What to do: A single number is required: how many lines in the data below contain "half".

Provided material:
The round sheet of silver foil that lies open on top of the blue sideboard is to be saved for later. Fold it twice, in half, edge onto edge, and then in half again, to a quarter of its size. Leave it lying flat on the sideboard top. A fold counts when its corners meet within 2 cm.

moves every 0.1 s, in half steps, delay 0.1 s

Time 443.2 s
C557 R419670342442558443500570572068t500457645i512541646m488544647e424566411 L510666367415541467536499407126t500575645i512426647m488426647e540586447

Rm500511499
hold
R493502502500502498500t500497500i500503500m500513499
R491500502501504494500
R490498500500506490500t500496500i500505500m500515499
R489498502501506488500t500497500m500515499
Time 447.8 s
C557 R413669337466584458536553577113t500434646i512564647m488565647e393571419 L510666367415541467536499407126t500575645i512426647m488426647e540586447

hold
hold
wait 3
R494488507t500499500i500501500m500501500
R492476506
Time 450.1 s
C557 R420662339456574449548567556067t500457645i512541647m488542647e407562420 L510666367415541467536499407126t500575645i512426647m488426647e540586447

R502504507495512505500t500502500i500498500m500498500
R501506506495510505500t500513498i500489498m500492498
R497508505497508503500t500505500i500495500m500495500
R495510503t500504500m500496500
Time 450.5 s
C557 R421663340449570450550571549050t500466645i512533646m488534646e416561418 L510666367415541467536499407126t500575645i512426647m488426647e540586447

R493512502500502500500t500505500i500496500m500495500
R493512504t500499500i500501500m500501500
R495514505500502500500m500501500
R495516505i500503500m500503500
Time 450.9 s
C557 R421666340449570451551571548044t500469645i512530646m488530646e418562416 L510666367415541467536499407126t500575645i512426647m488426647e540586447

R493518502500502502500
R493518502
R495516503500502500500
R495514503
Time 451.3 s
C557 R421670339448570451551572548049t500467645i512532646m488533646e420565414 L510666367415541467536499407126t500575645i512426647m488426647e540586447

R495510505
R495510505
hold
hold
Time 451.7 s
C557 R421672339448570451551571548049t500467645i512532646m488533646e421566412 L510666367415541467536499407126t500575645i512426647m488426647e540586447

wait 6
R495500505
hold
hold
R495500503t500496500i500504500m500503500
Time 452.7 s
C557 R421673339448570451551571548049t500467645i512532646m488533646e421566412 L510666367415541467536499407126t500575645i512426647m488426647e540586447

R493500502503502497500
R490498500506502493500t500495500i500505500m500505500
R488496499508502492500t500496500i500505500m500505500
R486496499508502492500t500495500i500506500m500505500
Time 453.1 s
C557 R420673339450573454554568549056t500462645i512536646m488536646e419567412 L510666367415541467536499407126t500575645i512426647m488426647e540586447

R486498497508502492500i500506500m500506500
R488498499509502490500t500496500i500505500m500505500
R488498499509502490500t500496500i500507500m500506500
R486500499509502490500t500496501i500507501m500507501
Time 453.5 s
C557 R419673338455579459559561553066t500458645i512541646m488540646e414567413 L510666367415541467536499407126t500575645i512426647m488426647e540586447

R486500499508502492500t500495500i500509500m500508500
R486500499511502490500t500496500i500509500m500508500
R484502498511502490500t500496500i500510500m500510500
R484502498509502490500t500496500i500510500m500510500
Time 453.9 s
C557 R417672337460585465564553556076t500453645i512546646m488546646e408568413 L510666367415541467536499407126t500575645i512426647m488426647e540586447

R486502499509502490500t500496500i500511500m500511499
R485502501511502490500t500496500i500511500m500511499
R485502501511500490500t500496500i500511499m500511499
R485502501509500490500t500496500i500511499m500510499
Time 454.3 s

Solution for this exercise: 2